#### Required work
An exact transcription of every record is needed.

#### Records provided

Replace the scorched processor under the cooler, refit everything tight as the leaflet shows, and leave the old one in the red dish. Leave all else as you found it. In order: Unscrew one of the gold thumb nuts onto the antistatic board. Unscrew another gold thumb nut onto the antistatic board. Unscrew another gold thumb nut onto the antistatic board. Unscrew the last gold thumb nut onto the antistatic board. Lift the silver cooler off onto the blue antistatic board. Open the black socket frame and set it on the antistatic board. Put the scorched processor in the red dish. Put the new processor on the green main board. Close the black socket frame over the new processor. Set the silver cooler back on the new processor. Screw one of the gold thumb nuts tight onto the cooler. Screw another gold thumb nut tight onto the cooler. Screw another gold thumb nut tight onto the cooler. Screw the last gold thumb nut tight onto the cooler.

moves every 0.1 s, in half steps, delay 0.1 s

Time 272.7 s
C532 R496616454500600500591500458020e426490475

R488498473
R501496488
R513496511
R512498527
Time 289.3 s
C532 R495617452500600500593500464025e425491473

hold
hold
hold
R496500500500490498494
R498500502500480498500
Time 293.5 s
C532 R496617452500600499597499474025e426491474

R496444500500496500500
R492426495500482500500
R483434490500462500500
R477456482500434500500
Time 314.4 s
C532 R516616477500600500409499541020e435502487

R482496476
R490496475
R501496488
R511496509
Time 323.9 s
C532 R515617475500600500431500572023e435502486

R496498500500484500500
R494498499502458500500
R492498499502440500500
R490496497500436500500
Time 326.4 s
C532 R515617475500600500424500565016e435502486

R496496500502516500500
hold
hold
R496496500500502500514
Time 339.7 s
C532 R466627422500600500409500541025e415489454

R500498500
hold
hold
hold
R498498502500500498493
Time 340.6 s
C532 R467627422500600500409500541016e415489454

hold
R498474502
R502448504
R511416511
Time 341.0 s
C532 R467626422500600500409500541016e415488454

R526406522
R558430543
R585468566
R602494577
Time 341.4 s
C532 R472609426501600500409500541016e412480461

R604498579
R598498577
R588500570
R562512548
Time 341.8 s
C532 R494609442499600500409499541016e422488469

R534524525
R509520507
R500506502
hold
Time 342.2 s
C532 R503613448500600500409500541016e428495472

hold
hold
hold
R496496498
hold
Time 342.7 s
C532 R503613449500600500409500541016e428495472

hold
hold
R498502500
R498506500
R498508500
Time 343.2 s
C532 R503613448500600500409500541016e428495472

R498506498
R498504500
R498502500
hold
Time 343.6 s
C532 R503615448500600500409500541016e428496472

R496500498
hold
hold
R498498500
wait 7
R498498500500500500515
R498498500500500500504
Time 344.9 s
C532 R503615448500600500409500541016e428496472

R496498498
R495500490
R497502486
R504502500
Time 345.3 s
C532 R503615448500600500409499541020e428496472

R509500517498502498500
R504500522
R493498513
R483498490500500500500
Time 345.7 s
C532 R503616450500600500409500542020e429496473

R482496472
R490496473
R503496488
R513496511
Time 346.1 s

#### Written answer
Replace the scorched processor under the cooler, refit everything tight as the leaflet shows, and leave the old one in the red dish. Leave all else as you found it. In order: Unscrew one of the gold thumb nuts onto the antistatic board. Unscrew another gold thumb nut onto the antistatic board. Unscrew another gold thumb nut onto the antistatic board. Unscrew the last gold thumb nut onto the antistatic board. Lift the silver cooler off onto the blue antistatic board. Open the black socket frame and set it on the antistatic board. Put the scorched processor in the red dish. Put the new processor on the green main board. Close the black socket frame over the new processor. Set the silver cooler back on the new processor. Screw one of the gold thumb nuts tight onto the cooler. Screw another gold thumb nut tight onto the cooler. Screw another gold thumb nut tight onto the cooler. Screw the last gold thumb nut tight onto the cooler.

moves every 0.1 s, in half steps, delay 0.1 s

Time 272.7 s
C532 R496616454500600500591500458020e426490475

R488498473
R501496488
R513496511
R512498527
Time 289.3 s
C532 R495617452500600500593500464025e425491473

hold
hold
hold
R496500500500490498494
R498500502500480498500
Time 293.5 s
C532 R496617452500600499597499474025e426491474

R496444500500496500500
R492426495500482500500
R483434490500462500500
R477456482500434500500
Time 314.4 s
C532 R516616477500600500409499541020e435502487

R482496476
R490496475
R501496488
R511496509
Time 323.9 s
C532 R515617475500600500431500572023e435502486

R496498500500484500500
R494498499502458500500
R492498499502440500500
R490496497500436500500
Time 326.4 s
C532 R515617475500600500424500565016e435502486

R496496500502516500500
hold
hold
R496496500500502500514
Time 339.7 s
C532 R466627422500600500409500541025e415489454

R500498500
hold
hold
hold
R498498502500500498493
Time 340.6 s
C532 R467627422500600500409500541016e415489454

hold
R498474502
R502448504
R511416511
Time 341.0 s
C532 R467626422500600500409500541016e415488454

R526406522
R558430543
R585468566
R602494577
Time 341.4 s
C532 R472609426501600500409500541016e412480461

R604498579
R598498577
R588500570
R562512548
Time 341.8 s
C532 R494609442499600500409499541016e422488469

R534524525
R509520507
R500506502
hold
Time 342.2 s
C532 R503613448500600500409500541016e428495472

hold
hold
hold
R496496498
hold
Time 342.7 s
C532 R503613449500600500409500541016e428495472

hold
hold
R498502500
R498506500
R498508500
Time 343.2 s
C532 R503613448500600500409500541016e428495472

R498506498
R498504500
R498502500
hold
Time 343.6 s
C532 R503615448500600500409500541016e428496472

R496500498
hold
hold
R498498500
wait 7
R498498500500500500515
R498498500500500500504
Time 344.9 s
C532 R503615448500600500409500541016e428496472

R496498498
R495500490
R497502486
R504502500
Time 345.3 s
C532 R503615448500600500409499541020e428496472

R509500517498502498500
R504500522
R493498513
R483498490500500500500
Time 345.7 s
C532 R503616450500600500409500542020e429496473

R482496472
R490496473
R503496488
R513496511
Time 346.1 s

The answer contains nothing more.